Serum concentrations of fibroblast growth factor 23 (FGF23) and parathyroid hormone (PTH) are elevated in patients with CKD, and higher concentrations are well established as risk factors for cardiovascular disease and death (1). In the Systolic Blood Pressure Intervention Trial (SPRINT), intensive systolic BP lowering led to lower rates of cardiovascular events and mortality despite a more rapid decline in eGFR (2). Given that FGF23 and PTH would be expected to increase in the setting of declining eGFR, the effects of intensive systolic BP control on these key potential intermediates are of considerable interest.
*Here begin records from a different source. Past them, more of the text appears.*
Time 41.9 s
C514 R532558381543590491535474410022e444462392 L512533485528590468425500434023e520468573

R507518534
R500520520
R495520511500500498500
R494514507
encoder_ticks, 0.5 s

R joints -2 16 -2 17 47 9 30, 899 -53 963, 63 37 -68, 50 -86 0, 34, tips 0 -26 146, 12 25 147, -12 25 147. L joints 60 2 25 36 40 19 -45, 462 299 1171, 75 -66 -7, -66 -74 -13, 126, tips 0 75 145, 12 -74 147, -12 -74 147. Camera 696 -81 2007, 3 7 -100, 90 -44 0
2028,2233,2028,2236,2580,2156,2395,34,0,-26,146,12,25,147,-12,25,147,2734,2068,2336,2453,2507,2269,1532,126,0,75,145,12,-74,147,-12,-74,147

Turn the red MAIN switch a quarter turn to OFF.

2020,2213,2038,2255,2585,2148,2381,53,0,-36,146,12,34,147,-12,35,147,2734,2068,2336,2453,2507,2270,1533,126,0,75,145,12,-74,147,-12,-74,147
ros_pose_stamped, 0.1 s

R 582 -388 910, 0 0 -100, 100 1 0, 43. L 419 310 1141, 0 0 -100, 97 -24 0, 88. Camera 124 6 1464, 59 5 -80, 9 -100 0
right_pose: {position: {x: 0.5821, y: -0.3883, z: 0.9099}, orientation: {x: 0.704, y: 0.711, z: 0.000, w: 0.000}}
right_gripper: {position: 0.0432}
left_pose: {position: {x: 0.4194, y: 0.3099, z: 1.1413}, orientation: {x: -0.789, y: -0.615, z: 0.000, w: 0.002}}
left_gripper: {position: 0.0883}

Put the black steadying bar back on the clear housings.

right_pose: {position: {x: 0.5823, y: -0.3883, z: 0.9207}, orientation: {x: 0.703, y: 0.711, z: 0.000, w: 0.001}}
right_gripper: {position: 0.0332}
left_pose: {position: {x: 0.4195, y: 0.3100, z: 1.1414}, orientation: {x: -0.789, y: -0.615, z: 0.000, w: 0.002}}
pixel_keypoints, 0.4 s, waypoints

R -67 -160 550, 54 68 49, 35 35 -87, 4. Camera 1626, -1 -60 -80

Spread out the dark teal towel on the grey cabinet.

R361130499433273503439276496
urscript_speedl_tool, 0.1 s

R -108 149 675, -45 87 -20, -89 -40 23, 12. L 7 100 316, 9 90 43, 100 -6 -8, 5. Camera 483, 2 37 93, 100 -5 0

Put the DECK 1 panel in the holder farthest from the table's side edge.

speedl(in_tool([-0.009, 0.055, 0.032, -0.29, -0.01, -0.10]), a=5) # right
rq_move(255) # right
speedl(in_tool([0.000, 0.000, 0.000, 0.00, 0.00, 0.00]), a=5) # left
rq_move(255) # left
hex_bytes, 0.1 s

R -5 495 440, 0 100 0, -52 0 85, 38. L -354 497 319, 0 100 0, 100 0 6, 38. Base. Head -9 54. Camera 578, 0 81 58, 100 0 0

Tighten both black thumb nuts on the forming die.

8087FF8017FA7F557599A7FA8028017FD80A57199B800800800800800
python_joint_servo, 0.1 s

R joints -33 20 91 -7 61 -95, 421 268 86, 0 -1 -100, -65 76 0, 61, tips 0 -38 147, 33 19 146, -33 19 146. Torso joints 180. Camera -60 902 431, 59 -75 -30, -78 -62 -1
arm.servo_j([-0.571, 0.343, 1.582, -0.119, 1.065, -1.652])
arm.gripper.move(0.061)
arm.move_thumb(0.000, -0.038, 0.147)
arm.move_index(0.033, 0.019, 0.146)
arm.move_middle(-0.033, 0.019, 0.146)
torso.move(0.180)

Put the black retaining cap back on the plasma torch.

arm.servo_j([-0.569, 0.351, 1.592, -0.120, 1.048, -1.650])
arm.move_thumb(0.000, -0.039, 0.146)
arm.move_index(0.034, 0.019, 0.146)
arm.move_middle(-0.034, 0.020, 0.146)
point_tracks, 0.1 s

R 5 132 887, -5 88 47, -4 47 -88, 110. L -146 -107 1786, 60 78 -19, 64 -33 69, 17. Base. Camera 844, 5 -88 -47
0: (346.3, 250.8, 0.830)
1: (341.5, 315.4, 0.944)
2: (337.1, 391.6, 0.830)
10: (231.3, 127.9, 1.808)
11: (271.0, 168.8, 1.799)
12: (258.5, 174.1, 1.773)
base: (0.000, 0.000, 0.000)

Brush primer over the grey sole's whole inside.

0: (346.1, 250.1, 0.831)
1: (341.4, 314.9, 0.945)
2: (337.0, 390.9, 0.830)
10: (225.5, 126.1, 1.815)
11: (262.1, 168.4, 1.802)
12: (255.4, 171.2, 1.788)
The SPRINT, described in detail elsewhere (2,3), was a randomized, controlled trial among nondiabetic persons with hypertension evaluating the effects of intensive systolic BP lowering (<120 mm Hg) versus standard systolic BP target (<140 mm Hg). Of the 9361 participants enrolled in the SPRINT, 1000 participants with an eGFR<60 ml/min per 1.73 m2 were randomly chosen to have repeated serum measurements of intact FGF23 (Kainos), intact PTH, calcium, phosphate, and urine creatinine and phosphate (4). Using these data, we calculated fractional excretion of phosphate (FePhos) and fractional excretion of calcium. We evaluated the changes in each parameter from baseline to year 1 stratified by intervention status. We used linear mixed models to evaluate the effect of randomization to the intensive BP lowering arm on longitudinal changes in serum FGF23, PTH, calcium, phosphate, FePhos, and fractional excretion of calcium.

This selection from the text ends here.